La Musicología —disciplina académica plenamente consolidada y que cuenta con grandes profesionales en la ciudad— apenas tiene presencia en el análisis, recuperación o creación del patrimonio musical procesional. Marchas, repertorios, estilos interpretativos o historia de la música cofrade quedan fuera de un estudio serio y sistemático, sustituido por opciones que pocas veces van avaladas por el conocimiento técnico.
Bellas Artes e
Historia del Arte podrían contribuir decisivamente a elevar el nivel
conceptual, estético y técnico de nuevas obras, la conservación preventiva de
nuestras imágenes, proyectos expositivos o estudios iconográficos. Sin embargo,
la consecuencia visible es una escasez de calidad en parte de la producción
contemporánea, donde el intrusismo encuentra terreno fértil y el criterio se
diluye entre modas, ocurrencias y recursos repetidos hasta la saciedad.
Incluso la Medicina
o las ciencias de la salud tendrían algo que decir en ámbitos tan concretos
como la ergonomía de los cargadores, o el análisis anatómico de la imaginería
procesional.
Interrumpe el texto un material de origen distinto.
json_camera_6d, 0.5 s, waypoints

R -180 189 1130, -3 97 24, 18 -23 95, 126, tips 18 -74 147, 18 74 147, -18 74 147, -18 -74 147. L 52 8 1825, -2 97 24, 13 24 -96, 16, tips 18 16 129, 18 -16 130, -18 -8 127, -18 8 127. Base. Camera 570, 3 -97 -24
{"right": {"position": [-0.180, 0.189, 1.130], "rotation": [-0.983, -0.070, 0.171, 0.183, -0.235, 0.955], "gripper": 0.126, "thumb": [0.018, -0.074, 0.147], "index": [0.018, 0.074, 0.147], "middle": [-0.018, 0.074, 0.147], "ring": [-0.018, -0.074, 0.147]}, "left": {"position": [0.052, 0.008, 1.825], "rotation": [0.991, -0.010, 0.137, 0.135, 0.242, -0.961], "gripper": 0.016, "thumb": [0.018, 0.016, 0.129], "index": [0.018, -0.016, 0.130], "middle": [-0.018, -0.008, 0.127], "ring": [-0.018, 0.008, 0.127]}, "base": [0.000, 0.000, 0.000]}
Pero estos diálogos jamás se producen, o lo hacen de manera
anecdótica y sin continuidad.
Conviene subrayarlo
con claridad: la responsabilidad de esta desconexión es bidireccional. Las
universidades no han sabido —o no han querido— mirar a la Semana Santa como un
campo legítimo de investigación, transferencia y compromiso cultural. Pero las
hermandades tampoco han hecho un esfuerzo real por generar pedagogía, por
abrirse al conocimiento experto ni por demandar rigor donde debería ser norma y
no excepción.
La comparación con
otras ciudades resulta, en este punto, incómoda pero necesaria. Granada, gran
ciudad universitaria y cofrade, ha desarrollado desde hace años espacios de
encuentro entre academia y hermandades: centros de estudios, publicaciones
especializadas, simposios, tesis doctorales y proyectos de investigación que
han enriquecido su Semana Santa sin despojarla de la identidad popular de la
fiesta.
Las consecuencias
de esta falta de interacción están a la vista, pero no las citaré para no herir
sensibilidades. Sin embargo, ¿no nos gustaría que nuestras hermandades
figuraran entre las entidades sujetas a la ley del mecenazgo con los beneficios
que eso supondría a cofradías y hermanos? ¿No nos gustaría enriquecer nuestro
patrimonio musical con piezas de calidad que se exporten a otras ciudades y no
al revés? ¿No nos gustaría conocer a los «padres» de muchas de nuestras
devociones, que aún se mantienen en el ostracismo del anonimato? ¿No nos
gustaría tener al menos una gran exposición anual? ¿No nos gustaría conocer el
dolor que debió sufrir Jesús Flagelado según el punto de vista médico? ¿No nos
gustaría tener un centro documental cofrade salmantino? No existe un lugar
donde se sistematice el conocimiento, se custodien estudios, se editen
investigaciones o se construya pensamiento propio sobre nuestra Semana Santa.
Y así, Salamanca
—ciudad del saber— mantiene una Semana Santa que camina muchas veces de
espaldas al conocimiento, mientras la Universidad desaprovecha uno de los
fenómenos culturales más ricos, complejos y vivos que tiene a sus pies.
Tal vez haya
llegado el momento de tomarse en serio el lema adaptado. No como sentencia
fatalista, sino como provocación. Porque si la naturaleza no da curiosidad,
ambición intelectual y voluntad de diálogo, ni la Universidad ni la Semana Santa
podrán prestarlas. Pero si esas virtudes existen —y existen—, Salamanca debería
ser el lugar donde, por fin, se encuentren.